This week I've been reading Anthony Trollope's Framley Parsonage (1860). It is the fourth novel in the Barsetshire series.
Quotes:
- It is true that one must put up with wrong, with a great deal of wrong. But no one need put up with wrong that he can remedy.
- You clergymen like to keep those long subjects for your sermons, when no one can answer you.
- It is no doubt very wrong to long after a naughty thing. But nevertheless we all do so. One may say that hankering after naughty things is the very essence of the evil into which we have been precipitated by Adam’s fall. When we confess that we are all sinners, we confess that we all long after naughty things.
- Friends are not to be picked up on the road-side every day; nor are they to be thrown away lightly.
- When those we love are dead, our friends dread to mention them, though to us who are bereaved no subject would be so pleasant as their names.

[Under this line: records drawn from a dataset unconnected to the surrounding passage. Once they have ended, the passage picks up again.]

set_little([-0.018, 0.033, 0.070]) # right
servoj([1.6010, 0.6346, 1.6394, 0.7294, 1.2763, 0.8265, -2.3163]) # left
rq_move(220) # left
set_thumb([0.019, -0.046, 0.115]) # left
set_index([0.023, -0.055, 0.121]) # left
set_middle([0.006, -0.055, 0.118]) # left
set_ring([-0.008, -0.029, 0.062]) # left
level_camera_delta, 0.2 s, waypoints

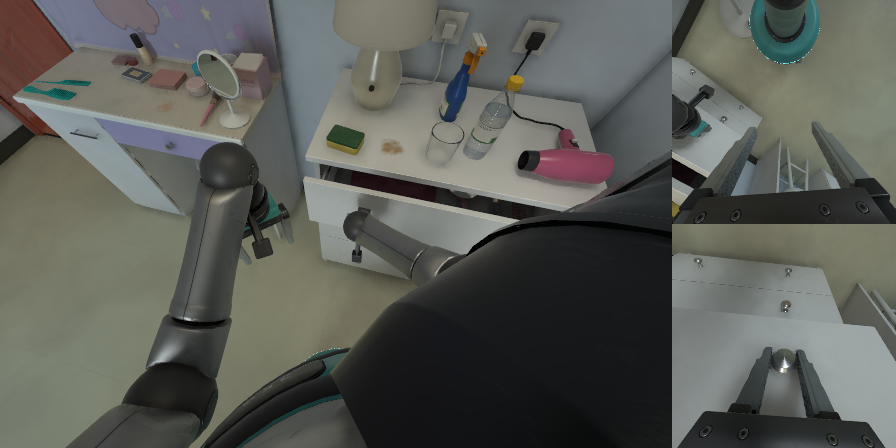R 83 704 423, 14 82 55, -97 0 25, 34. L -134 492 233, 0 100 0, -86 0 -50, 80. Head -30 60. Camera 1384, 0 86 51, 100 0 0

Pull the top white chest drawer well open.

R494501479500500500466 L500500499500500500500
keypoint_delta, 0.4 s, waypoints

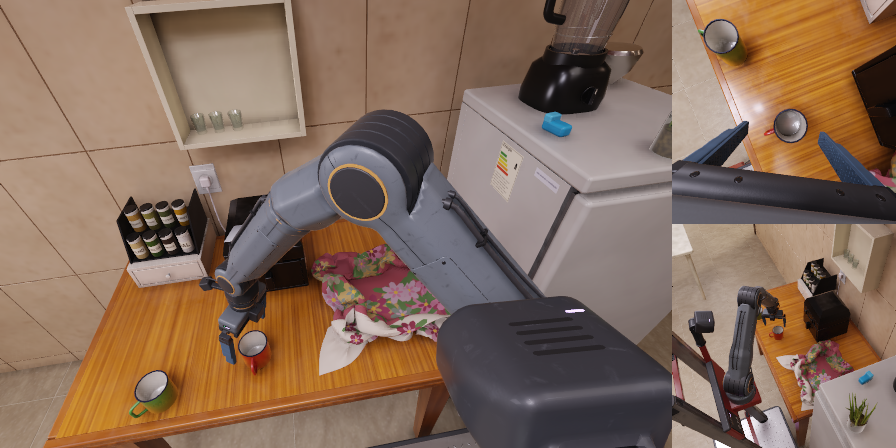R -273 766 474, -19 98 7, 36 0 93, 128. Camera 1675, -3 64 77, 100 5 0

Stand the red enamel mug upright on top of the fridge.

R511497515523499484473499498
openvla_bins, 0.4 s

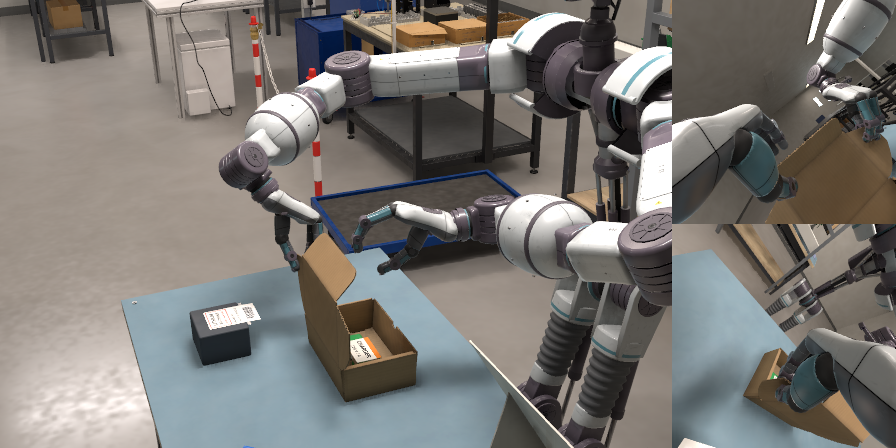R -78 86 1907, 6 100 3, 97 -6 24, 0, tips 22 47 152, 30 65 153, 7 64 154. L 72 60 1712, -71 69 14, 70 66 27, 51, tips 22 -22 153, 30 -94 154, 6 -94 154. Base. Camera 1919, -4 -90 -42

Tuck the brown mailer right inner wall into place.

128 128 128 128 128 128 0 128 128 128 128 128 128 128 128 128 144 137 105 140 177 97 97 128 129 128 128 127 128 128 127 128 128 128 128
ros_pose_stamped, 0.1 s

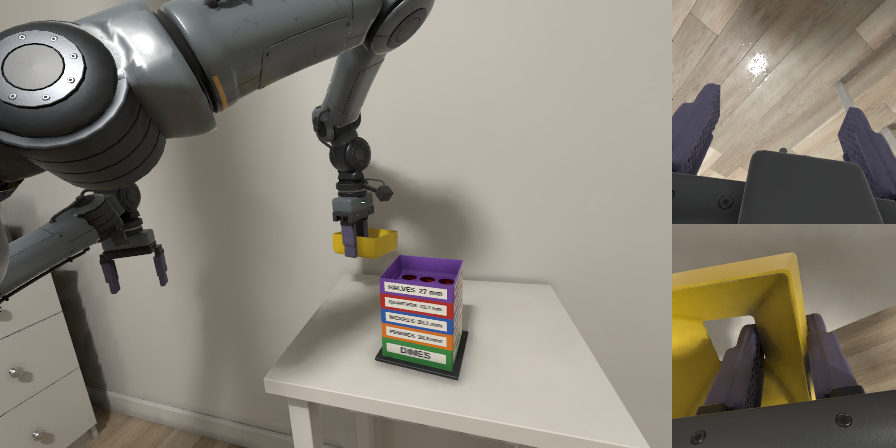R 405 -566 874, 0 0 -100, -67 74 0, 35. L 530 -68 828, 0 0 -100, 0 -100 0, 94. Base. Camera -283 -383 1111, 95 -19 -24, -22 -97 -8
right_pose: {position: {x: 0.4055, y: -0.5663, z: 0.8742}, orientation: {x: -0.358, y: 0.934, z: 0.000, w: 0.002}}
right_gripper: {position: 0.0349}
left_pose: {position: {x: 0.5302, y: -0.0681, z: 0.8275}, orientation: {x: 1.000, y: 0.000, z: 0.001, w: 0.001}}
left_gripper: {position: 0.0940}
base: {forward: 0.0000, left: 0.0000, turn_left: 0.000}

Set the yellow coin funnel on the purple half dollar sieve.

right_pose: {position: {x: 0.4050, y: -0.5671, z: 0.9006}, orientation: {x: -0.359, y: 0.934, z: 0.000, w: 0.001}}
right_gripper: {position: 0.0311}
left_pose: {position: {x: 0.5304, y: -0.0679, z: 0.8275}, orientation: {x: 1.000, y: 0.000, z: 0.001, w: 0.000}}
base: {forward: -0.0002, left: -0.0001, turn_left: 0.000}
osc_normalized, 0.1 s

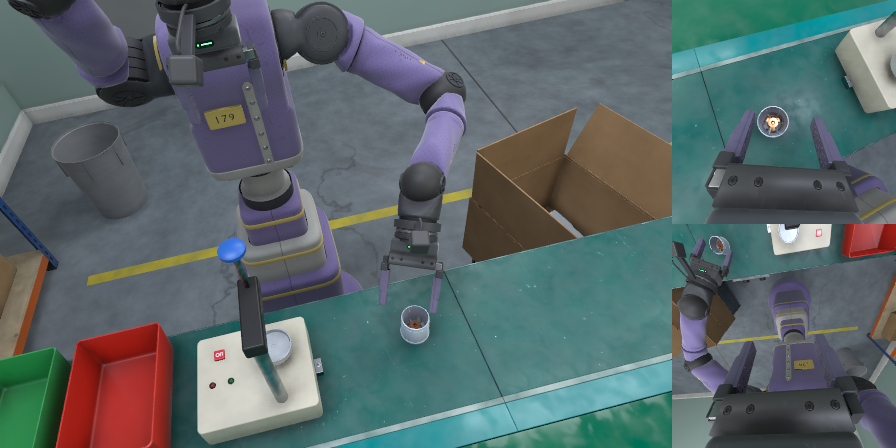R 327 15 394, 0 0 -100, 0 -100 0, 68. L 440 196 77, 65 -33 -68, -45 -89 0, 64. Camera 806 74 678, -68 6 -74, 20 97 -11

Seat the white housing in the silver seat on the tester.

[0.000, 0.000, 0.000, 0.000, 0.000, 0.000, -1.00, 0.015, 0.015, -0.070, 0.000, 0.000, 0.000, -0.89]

But we rarely understand how to treat our own sorrow or those of others.
- A load which would crush a man at first becomes, by habit, not only endurable, but easy and comfortable to the bearer.
- A man always can do right, even though he has done wrong before. But that previous wrong adds so much difficulty to the path — a difficulty which increases in tremendous ratio, till a man at last is choked in his struggling, and is drowned beneath the waters.
- Spoken grief relieves itself; and when one can give counsel, one always hopes at least that that counsel will be effective.
- Let those who know clergymen, and like them, and have lived with them, only fancy it! Clergymen to be paid, not according to the temporalities of any living which they may have acquired, either by merit or favour, but in accordance with the work to be done!
- If the ears be too delicate to hear the truth, the mind will be too perverse to profit by it.
- Nobody can count on men from one week to another. The very members who in one month place a minister in power, are the very first to vote against him in the next.
- It is easy to love one’s enemy when one is making fine speeches; but so difficult to do so in the actual everyday work of life.
- Ah, you think that anything naked must be indecent; even truth.
- I think it is more proper-looking, and better suited, too, for the world’s work, when it goes about with some sort of a garment on it. We are so used to a leaven of falsehood in all we hear and say, nowadays, that nothing is more likely to deceive us than the absolute truth.